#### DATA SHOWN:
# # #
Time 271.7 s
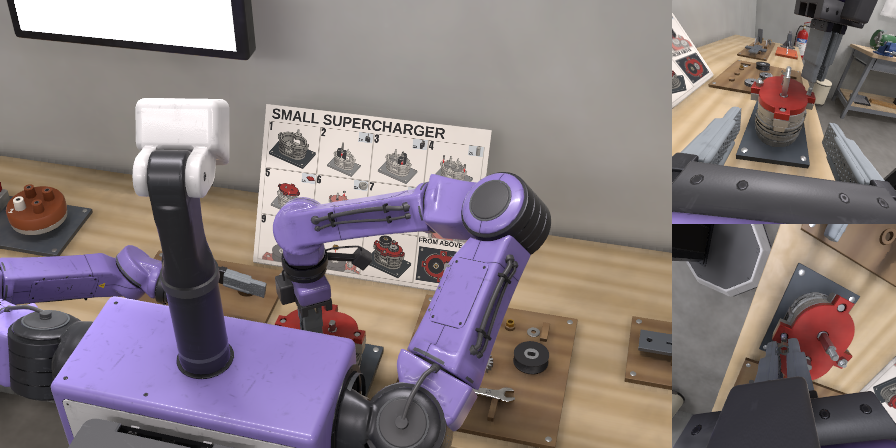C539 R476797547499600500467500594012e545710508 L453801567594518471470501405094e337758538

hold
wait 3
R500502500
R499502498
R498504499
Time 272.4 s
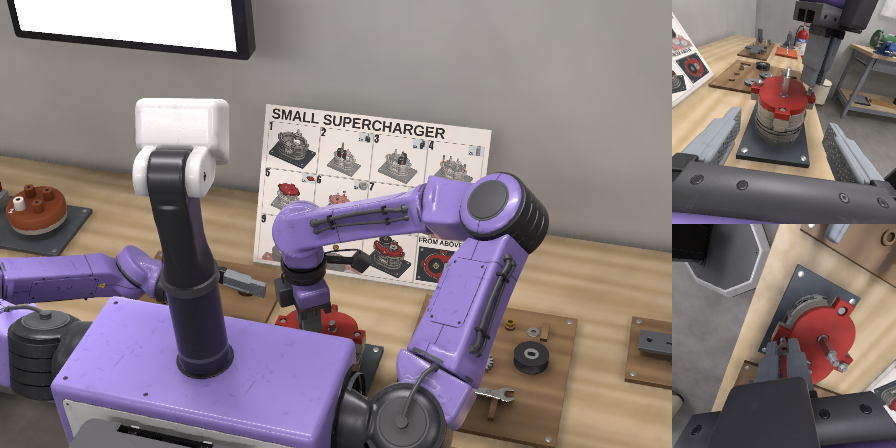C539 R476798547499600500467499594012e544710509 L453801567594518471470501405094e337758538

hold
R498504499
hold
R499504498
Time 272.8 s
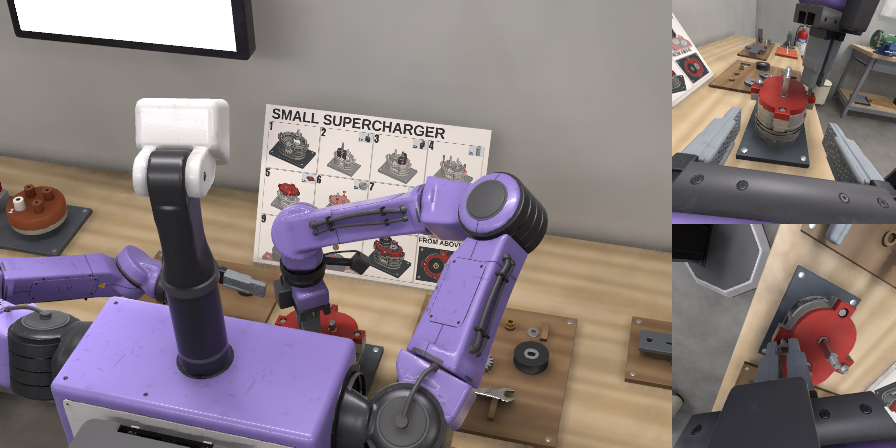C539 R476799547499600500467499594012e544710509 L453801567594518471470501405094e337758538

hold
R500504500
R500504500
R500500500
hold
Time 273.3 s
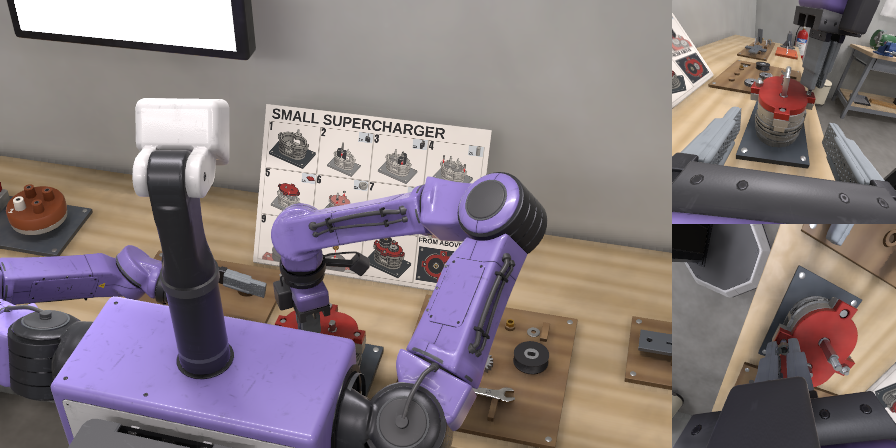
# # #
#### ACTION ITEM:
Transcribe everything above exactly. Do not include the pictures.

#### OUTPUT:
Time 271.7 s
C539 R476797547499600500467500594012e545710508 L453801567594518471470501405094e337758538

hold
wait 3
R500502500
R499502498
R498504499
Time 272.4 s
C539 R476798547499600500467499594012e544710509 L453801567594518471470501405094e337758538

hold
R498504499
hold
R499504498
Time 272.8 s
C539 R476799547499600500467499594012e544710509 L453801567594518471470501405094e337758538

hold
R500504500
R500504500
R500500500
hold
Time 273.3 s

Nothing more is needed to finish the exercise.